Пришельцы — барды, мумий, повар, «термонатор» и даже тётка в красном халате — задумались. А аарт привёл в действие потусторонние силы, и у дальней стены зала возник невысокий помост с высокими дырчатыми ящиками по бокам. Уже знакомая Ларвеору невидимая рука подхватила упирающихся бардов, вознесла на помост, троих поставила в ряд, а четвертого усадила за странную конструкцию из тарелочек и барабанов. Те выразили своё изумление двумя словами. Забегая вперед, скажем, что первое Ярок не смог найти ни в одном словаре.
— Мкфш! Пршфкст! Тнцпфр! Снгелпрдшргл! — пробубнила тетка сквозь кляп, сделанный из её же рукава.
— Это значит, что сейчас будут танцы, ты, придурок, — перевела Кристанна.
— Как вы её понимаете, мэтресса? — Гапон почесал щупальцем гребешок.
— У меня вместо бабули — «железная грудь» Тролльих Земель…
— Гнствр! Шмыгст ербждспртвкш!
— Что? Простите. Чтоб вы все сдохли, подлые твари.
— Танцевать? — Леориэль скорчила очаровательную гримаску. — Фу-у… Хорошо, что сфера магию внутрь не пропускает, мне этим дрыгоножеством и рукомашеством лучшие годы жизни испортили!

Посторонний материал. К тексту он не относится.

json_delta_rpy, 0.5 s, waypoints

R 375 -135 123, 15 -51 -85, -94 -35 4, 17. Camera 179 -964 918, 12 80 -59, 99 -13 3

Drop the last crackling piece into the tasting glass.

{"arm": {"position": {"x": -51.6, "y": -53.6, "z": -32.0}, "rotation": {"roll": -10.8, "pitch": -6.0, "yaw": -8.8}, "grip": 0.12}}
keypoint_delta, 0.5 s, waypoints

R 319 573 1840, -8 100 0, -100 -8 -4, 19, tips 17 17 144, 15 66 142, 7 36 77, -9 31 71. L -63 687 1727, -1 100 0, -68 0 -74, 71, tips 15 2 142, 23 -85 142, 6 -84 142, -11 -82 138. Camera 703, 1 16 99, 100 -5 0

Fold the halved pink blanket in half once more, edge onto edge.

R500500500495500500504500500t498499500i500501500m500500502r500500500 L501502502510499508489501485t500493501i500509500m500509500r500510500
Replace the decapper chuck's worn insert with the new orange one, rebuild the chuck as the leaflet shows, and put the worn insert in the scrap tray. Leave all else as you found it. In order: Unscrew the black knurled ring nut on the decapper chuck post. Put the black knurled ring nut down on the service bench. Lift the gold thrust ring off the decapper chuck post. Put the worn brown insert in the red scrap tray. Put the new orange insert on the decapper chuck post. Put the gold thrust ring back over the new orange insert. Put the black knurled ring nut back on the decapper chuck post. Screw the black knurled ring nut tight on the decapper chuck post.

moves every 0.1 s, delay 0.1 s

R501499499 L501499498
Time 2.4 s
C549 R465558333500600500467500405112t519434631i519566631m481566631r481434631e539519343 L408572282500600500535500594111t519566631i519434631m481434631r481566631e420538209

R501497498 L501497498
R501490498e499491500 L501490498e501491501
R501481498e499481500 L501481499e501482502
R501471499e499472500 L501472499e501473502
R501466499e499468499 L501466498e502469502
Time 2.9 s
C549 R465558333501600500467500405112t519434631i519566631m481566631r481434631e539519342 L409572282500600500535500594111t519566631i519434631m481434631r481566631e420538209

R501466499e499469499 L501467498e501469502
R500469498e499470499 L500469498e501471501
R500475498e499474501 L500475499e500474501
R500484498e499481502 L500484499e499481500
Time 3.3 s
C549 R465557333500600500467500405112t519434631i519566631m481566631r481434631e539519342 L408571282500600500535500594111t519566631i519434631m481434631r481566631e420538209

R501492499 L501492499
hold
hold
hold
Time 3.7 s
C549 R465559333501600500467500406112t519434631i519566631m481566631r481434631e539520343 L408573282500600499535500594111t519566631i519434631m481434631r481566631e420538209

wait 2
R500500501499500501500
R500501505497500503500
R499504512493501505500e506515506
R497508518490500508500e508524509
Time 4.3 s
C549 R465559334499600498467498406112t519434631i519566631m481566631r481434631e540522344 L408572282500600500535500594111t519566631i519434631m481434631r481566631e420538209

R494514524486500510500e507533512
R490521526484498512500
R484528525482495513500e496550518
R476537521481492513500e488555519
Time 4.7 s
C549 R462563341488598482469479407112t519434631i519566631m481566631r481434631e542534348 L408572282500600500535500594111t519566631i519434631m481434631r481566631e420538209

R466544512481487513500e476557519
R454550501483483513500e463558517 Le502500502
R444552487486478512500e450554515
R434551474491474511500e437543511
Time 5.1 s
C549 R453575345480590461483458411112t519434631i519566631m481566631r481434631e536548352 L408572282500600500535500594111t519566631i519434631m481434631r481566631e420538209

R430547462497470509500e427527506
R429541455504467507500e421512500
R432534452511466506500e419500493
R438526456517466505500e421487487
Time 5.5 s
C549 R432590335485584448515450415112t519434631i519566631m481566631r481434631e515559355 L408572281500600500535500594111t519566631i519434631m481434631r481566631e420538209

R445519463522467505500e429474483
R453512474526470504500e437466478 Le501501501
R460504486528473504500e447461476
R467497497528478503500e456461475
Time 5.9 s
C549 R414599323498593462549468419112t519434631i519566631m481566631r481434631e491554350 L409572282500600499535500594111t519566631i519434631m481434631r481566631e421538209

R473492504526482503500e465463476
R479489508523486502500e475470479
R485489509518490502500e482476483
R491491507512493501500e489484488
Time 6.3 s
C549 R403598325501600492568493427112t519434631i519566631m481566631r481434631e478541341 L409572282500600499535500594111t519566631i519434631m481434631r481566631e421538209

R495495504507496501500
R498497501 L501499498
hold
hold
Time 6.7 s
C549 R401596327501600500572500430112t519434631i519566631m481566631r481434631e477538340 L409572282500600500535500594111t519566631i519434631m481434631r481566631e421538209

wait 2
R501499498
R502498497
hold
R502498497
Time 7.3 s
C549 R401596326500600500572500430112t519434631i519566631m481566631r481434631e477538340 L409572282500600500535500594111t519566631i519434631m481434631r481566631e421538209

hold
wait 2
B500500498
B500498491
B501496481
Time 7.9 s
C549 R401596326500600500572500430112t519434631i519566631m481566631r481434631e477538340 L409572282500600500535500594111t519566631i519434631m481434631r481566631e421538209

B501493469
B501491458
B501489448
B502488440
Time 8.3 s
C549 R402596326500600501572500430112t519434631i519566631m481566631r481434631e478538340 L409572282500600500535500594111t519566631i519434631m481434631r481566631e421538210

Да и места тут маловато, развернуться негде… — закончила она, доказав, что и эльфкам не чужда женская логика.
— Опасную, — уточнил Ларвеор.
— Сфера мгновенно увеличилась втрое.
— Эй! — привстала Малинка.
— О? — нахмурилась Даня, теребя колечко в губе.
— Я-я, — добавила Зикка.
— Змейка, прости, мы не можем не играть! — печально крикнул барабанщик.
Зазвенели струны, загрохотали барабаны, и странная, диковатая музыка наполнила подземный зал. Она встряхивала каждого, кто слышал её, манила за собой, звала пуститься в пляс, и противостоять, а вернее, противосидеть ей было невозможно.
«Злыдни» поднимались один за другим: кто-то вставал сам, кого-то поднимали и добровольно-принудительно распределяли по парам. Кристанну подтолкнули к Сиверу, Малинка сама схватила Гапона за руку. А дальше началось нечто невообразимое. Зикка досталась Яроку, хмурому, как зимний вечер, Даня оказалась в паре с хищно скалящимся Шольдом, Сея, глупо хихикая, повис на его сестре. Та отнеслась к своей участи спокойно: даже под общим наркозом светлоокий бард танцевал как молодой бог. Ларвеор пересел ближе к границе сферы и невозмутимо раскрыл новую книгу. У него были очень хорошие амулеты.
«Мы марионетки, — невесело подумал капитан, — а этот мерзавец — кукловод. Сидит сейчас где-нибудь и хихикает. То за одну нитку дёрнет, то за другую. Как иначе? Добро — оно добро и есть. Побеждает зло, ставит на колени и зверски убивает. Но это добро — какое-то неправильное. И аарты у него неправильные. Никого не… — Останки медведя вопияли. — Хорошо, почти никого. И танцы!.. Не понимаю».
— На каптэн нэ флияйт потчему, я ецть понимайт, — прошипела Зикка, старательно оттаптывая Яроку ноги, — но как Рюс ситэть — nei, не расумейт!
— Позвольте таки освежить вашу память в три тысячи триста семьдесят шестой раз, Зи. Я горгул, и не имею того, шо некоторые называют музыкальным слухом, — прошелестел Рюиччи, для пущей убедительности слегка развернув крылья. Его серая рожа, как обычно, была не выразительнее камня, но тёмные глаза насмешливо поблескивали. — Так шо не морочьте мне голову, а таки поди да попляши!